Passo 1 — Garanta que os robôs conseguem ler o seu site
É o pré-requisito, e uma parcela relevante das empresas falha aqui sem saber. Duas coisas bloqueiam:
- Uma linha no
robots.txt— muitas vezes copiada de um tutorial de “proteja seu conteúdo da IA” — que barrou também os robôs de busca, os que citam a fonte. - Firewall ou proteção anti-bot da hospedagem devolvendo erro 403 para os robôs, algo que o
robots.txtnão mostra.
No nosso estudo com os maiores sites do Brasil, 69% dos sites que bloqueiam robôs de treino derrubaram junto os robôs de busca — quase nunca de propósito. Verifique o seu em segundos no verificador de robôs de IA; se houver bloqueio, nada do que vem depois importa até resolver.
Passo 2 — Meça o ponto de partida
Antes de otimizar, saiba onde você está. A ferramenta Sua Marca no ChatGPT faz perguntas reais do seu segmento às três principais engines e mostra duas coisas que valem mais que o score:
- Quem é citado no seu lugar — seus concorrentes de verdade na era da IA, que nem sempre são os mesmos do Google.
- Quais fontes as engines consultaram — a lista de sites onde você precisa estar.
Guarde o resultado.

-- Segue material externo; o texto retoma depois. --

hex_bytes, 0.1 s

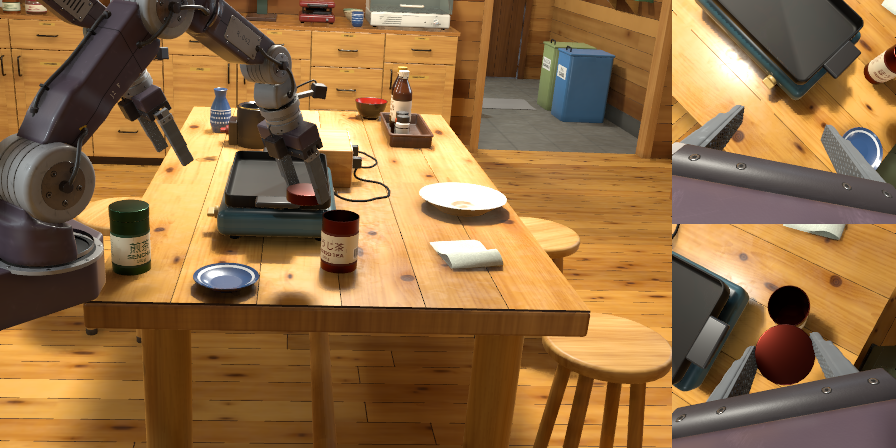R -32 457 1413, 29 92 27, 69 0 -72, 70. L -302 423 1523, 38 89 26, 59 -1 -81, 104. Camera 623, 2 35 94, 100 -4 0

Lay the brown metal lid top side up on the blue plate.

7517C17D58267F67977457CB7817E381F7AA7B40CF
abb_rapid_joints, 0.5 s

GEO sem medição vira opinião.
Passo 3 — Apareça nas fontes que a IA consulta
Aqui está o trabalho que mais move o ponteiro, e é o menos glamouroso: presença nas páginas que as engines leem quando alguém pergunta pelo seu segmento.
Pergunte ao ChatGPT o que ele recomenda no seu mercado e olhe as fontes citadas. O padrão se repete: listas de “melhores”, comparativos, diretórios do setor, matérias de imprensa especializada, páginas de associações. A pesquisa acadêmica confirma o padrão — o estudo que fundou o termo GEO (Princeton, 2024) e as análises da Ahrefs mostram que páginas de lista e comparação são o formato mais citado por LLMs em consultas comerciais.
O plano de ação é jornalismo básico de si mesmo:
- Liste as 10–15 fontes que apareceram nas suas medições.
- Para cada uma, descubra o caminho: algumas aceitam cadastro (diretórios), outras respondem a pauta (imprensa do setor), outras são rankings com critérios públicos.
- Priorize as que aparecem em mais de uma engine.
Passo 4 — Torne o seu site citável
O seu próprio site é uma das fontes possíveis — desde que dê à IA o que ela precisa para citar com confiança:
- Responda perguntas completas. Uma página que responde de fato “quanto custa X?” ou “como funciona Y?” é matéria-prima de citação. Dez páginas rasas de 300 palavras, não.
- Dados concretos batem adjetivos. “Atendemos 340 empresas desde 2019” é citável; “somos líderes de mercado” não é informação, é ruído.
- Deixe claro quem você é em todas as páginas: nome, segmento, cidade, desde quando. Entidades bem definidas são mais fáceis de recuperar e associar.
- FAQ com marcação de dados estruturados (schema FAQPage) nas páginas de serviço.
- Datas visíveis e conteúdo atualizado — engines com busca dão peso a recência.
E o básico que continua valendo: o SEO tradicional não morreu, mudou de papel. Estar bem posicionado no Google segue importando, porque é de lá que as engines partem (entenda a relação entre GEO e SEO).
Passo 5 — Os arquivos de IA (a parte menos importante, dita honestamente)
O llms.txt — o índice do seu site para modelos de IA — custa dez minutos com o gerador e não faz mal nenhum. Mas nenhum grande provedor confirmou que o lê, então trate como acabamento, não como fundação. Se o seu tempo é curto, os passos 1 a 4 vêm antes.
O que ignorar
- “Fórmula para ranquear no ChatGPT em 30 dias” — não existe ranking a manipular; existe presença em fontes, que leva tempo.
- Encher o site de texto gerado por IA sobre o seu segmento — as engines leem as mesmas fontes que você copiou; conteúdo derivado não vira citação.
- Keyword stuffing conversacional — o estudo de Princeton mediu: efeito nulo a negativo.
A ordem certa, resumida
- Desbloqueie os robôs (minutos)
- Meça sua presença atual (minutos)
- Apareça nas fontes que as engines consultam (semanas a meses — é aqui que o jogo acontece)
- Torne seu site citável: respostas completas, dados, entidades claras (contínuo)
- Acabamento: llms.txt e afins (dez minutos, sem expectativa)
E remeça de tempos em tempos. Este site pratica o que prega: os resultados das nossas próprias medições saem nos experimentos, com números — inclusive quando dão em nada.